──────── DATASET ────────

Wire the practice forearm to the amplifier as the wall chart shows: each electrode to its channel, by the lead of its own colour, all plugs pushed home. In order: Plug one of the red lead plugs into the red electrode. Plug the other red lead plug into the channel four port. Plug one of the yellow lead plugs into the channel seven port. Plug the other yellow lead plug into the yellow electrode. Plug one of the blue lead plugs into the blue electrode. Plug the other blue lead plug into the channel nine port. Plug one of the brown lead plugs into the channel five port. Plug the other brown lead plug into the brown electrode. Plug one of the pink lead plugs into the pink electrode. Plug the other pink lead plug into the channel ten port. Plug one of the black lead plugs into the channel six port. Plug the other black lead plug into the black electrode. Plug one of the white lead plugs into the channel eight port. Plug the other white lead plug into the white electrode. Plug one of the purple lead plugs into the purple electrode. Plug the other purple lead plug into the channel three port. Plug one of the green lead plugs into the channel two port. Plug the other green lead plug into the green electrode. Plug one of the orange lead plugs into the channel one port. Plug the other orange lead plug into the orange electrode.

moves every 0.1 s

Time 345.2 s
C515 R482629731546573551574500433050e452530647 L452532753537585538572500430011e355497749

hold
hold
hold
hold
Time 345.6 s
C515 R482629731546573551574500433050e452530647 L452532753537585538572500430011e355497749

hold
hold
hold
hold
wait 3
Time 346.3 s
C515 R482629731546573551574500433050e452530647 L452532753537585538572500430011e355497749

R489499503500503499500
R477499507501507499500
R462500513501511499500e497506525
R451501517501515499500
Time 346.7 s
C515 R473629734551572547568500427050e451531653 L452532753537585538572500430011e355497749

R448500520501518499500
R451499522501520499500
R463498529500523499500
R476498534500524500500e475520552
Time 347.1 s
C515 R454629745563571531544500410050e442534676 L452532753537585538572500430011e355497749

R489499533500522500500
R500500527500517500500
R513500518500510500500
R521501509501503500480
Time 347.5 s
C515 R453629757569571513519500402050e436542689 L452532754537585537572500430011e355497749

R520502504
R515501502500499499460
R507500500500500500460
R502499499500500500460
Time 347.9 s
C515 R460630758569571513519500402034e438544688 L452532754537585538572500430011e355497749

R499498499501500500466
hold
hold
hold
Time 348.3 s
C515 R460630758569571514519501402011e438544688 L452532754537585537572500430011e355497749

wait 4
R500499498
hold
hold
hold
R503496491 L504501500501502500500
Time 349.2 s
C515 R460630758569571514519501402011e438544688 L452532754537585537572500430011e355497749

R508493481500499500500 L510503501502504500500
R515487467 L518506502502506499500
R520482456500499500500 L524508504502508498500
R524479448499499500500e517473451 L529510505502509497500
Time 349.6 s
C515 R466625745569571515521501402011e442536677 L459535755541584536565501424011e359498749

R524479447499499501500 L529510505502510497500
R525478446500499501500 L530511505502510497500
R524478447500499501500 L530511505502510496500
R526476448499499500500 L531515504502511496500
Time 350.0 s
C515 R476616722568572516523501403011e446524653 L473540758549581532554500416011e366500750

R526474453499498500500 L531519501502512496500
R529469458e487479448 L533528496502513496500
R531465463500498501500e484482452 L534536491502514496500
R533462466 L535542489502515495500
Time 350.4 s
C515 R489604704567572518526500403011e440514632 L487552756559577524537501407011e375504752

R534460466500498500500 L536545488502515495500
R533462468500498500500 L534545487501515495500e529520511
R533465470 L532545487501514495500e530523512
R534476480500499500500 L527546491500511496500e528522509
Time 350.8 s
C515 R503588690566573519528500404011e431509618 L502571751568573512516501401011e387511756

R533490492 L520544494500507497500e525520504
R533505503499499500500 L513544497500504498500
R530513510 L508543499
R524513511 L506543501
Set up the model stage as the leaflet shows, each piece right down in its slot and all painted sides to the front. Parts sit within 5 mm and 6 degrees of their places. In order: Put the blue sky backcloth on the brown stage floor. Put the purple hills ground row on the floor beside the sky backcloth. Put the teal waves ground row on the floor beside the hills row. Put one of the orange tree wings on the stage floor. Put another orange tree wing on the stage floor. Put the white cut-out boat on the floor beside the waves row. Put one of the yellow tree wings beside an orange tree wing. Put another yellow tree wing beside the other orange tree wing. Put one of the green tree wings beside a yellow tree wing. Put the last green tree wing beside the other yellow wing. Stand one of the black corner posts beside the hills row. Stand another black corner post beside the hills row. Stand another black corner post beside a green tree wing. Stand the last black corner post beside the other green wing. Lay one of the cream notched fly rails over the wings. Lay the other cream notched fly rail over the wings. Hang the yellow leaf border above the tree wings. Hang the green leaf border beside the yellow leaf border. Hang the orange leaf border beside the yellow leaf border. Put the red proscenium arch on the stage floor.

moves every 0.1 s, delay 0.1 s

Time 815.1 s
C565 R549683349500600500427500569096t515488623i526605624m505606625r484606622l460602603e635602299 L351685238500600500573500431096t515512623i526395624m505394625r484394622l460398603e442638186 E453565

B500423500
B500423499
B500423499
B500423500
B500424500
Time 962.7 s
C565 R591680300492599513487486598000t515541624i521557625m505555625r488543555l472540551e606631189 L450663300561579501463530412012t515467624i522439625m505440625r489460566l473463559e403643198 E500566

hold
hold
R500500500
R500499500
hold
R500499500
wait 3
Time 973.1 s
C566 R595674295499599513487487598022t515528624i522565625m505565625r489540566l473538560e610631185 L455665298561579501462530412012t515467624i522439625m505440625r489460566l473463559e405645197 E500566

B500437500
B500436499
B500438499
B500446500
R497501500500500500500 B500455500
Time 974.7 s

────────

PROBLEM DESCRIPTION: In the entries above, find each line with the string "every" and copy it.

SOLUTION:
moves every 0.1 s
moves every 0.1 s, delay 0.1 s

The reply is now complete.